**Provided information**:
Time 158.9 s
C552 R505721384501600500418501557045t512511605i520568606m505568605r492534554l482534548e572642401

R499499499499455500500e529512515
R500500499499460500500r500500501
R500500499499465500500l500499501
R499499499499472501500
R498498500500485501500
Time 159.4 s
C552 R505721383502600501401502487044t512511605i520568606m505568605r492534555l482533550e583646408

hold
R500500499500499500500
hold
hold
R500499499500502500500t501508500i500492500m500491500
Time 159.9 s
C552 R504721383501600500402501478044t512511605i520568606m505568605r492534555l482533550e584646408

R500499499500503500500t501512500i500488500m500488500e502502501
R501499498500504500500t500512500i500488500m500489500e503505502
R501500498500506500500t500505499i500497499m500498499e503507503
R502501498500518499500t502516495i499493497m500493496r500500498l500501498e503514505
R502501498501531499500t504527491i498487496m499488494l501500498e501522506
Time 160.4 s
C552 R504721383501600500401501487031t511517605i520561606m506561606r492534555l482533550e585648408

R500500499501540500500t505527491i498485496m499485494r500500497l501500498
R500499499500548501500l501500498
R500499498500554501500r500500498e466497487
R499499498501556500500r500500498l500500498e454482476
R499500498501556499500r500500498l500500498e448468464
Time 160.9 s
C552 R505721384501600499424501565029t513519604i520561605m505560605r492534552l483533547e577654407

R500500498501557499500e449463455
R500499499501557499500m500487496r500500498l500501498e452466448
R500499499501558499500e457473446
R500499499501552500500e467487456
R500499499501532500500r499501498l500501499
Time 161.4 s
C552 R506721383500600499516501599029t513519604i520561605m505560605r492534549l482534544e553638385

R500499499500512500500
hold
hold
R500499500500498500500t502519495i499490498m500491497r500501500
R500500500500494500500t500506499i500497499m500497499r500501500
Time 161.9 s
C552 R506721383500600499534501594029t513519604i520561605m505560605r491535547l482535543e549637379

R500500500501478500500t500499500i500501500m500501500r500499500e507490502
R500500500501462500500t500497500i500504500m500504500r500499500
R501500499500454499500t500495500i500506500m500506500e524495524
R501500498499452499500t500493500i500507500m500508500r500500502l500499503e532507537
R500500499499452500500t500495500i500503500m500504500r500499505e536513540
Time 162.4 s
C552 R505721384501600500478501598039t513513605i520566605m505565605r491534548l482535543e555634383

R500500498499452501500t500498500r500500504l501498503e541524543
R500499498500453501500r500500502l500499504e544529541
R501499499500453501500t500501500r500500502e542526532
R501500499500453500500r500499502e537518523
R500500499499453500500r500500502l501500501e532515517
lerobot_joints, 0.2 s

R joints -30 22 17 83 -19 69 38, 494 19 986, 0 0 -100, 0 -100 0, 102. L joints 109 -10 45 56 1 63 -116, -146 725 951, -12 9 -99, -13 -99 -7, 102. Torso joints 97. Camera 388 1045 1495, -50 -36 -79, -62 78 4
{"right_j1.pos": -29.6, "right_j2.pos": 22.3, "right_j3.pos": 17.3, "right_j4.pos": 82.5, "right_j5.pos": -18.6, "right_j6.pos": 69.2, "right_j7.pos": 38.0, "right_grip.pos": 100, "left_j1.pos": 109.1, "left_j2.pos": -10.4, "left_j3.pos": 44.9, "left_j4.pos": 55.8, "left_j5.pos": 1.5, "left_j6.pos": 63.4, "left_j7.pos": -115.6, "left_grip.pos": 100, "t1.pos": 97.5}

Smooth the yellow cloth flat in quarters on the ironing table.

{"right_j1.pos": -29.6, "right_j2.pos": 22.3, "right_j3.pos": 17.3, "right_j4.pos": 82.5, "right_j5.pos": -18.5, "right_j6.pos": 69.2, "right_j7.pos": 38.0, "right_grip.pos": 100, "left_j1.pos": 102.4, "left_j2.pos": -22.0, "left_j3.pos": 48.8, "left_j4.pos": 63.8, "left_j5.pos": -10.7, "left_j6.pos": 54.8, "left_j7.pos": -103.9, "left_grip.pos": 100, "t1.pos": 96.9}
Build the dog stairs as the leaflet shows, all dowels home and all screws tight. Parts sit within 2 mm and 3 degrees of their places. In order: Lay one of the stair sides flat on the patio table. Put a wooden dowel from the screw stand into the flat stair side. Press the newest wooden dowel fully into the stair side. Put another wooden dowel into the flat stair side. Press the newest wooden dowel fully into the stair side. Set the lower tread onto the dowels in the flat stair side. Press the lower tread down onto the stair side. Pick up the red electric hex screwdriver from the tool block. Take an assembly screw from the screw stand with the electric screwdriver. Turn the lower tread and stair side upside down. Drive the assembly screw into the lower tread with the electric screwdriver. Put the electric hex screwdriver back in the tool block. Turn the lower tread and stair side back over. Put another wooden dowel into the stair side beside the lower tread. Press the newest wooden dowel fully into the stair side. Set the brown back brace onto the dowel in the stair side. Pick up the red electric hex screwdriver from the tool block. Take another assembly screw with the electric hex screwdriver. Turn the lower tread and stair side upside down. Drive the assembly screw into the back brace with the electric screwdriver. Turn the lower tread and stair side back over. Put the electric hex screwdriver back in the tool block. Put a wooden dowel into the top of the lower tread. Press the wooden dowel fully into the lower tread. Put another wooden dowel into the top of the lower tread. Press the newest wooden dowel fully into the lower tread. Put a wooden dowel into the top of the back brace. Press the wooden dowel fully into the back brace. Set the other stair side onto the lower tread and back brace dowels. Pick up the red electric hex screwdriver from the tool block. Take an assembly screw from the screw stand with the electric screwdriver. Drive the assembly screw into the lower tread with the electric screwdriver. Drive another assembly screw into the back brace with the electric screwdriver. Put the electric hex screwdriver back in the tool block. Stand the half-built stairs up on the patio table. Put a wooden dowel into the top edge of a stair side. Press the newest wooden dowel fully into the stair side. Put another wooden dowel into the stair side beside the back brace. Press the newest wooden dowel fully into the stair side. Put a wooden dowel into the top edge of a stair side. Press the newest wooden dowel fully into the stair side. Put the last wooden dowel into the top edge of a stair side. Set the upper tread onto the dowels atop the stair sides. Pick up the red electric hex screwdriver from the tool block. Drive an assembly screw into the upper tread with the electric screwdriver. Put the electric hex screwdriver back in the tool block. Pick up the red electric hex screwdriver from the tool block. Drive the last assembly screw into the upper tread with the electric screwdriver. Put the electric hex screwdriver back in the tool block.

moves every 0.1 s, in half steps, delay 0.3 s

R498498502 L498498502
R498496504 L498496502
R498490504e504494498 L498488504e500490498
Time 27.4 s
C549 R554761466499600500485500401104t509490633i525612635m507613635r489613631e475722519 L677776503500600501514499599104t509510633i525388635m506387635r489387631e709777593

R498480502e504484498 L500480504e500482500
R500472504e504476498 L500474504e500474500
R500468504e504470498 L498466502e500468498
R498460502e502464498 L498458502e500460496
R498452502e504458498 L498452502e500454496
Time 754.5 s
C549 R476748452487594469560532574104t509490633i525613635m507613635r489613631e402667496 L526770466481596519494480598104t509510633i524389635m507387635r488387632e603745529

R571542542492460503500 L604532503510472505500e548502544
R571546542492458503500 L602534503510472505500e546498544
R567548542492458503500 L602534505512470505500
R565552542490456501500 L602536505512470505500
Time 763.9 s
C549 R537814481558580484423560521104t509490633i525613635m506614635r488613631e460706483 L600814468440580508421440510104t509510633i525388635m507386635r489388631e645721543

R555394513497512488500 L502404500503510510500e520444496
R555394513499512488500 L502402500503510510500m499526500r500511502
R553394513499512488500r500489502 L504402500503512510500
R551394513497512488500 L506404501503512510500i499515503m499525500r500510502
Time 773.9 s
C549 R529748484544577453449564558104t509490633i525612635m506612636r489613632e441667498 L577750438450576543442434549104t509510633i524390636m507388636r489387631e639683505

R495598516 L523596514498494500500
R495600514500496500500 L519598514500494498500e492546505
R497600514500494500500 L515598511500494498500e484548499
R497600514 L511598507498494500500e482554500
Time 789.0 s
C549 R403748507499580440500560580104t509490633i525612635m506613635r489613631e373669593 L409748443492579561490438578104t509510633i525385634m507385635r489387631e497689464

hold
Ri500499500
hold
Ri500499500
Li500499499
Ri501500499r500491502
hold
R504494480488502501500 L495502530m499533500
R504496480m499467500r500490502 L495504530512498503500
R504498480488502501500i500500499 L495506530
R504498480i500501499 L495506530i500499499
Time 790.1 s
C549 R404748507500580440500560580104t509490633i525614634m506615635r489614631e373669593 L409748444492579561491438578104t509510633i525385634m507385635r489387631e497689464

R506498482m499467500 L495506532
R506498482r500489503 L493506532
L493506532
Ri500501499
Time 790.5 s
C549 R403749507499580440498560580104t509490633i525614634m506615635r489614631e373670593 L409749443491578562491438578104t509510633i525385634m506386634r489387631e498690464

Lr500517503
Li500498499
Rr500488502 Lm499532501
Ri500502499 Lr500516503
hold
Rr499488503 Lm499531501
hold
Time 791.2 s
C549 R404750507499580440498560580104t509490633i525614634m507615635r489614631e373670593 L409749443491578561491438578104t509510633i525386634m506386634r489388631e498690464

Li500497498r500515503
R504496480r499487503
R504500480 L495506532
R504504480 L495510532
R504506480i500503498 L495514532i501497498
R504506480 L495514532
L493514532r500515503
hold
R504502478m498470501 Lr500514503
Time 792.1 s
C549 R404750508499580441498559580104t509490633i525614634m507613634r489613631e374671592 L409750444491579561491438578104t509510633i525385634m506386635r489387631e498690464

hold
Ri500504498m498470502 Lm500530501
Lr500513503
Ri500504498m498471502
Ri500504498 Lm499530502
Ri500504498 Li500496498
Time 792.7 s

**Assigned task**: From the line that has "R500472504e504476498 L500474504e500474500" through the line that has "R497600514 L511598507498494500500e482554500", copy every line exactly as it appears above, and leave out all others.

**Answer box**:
R500472504e504476498 L500474504e500474500
R500468504e504470498 L498466502e500468498
R498460502e502464498 L498458502e500460496
R498452502e504458498 L498452502e500454496
Time 754.5 s
C549 R476748452487594469560532574104t509490633i525613635m507613635r489613631e402667496 L526770466481596519494480598104t509510633i524389635m507387635r488387632e603745529

R571542542492460503500 L604532503510472505500e548502544
R571546542492458503500 L602534503510472505500e546498544
R567548542492458503500 L602534505512470505500
R565552542490456501500 L602536505512470505500
Time 763.9 s
C549 R537814481558580484423560521104t509490633i525613635m506614635r488613631e460706483 L600814468440580508421440510104t509510633i525388635m507386635r489388631e645721543

R555394513497512488500 L502404500503510510500e520444496
R555394513499512488500 L502402500503510510500m499526500r500511502
R553394513499512488500r500489502 L504402500503512510500
R551394513497512488500 L506404501503512510500i499515503m499525500r500510502
Time 773.9 s
C549 R529748484544577453449564558104t509490633i525612635m506612636r489613632e441667498 L577750438450576543442434549104t509510633i524390636m507388636r489387631e639683505

R495598516 L523596514498494500500
R495600514500496500500 L519598514500494498500e492546505
R497600514500494500500 L515598511500494498500e484548499
R497600514 L511598507498494500500e482554500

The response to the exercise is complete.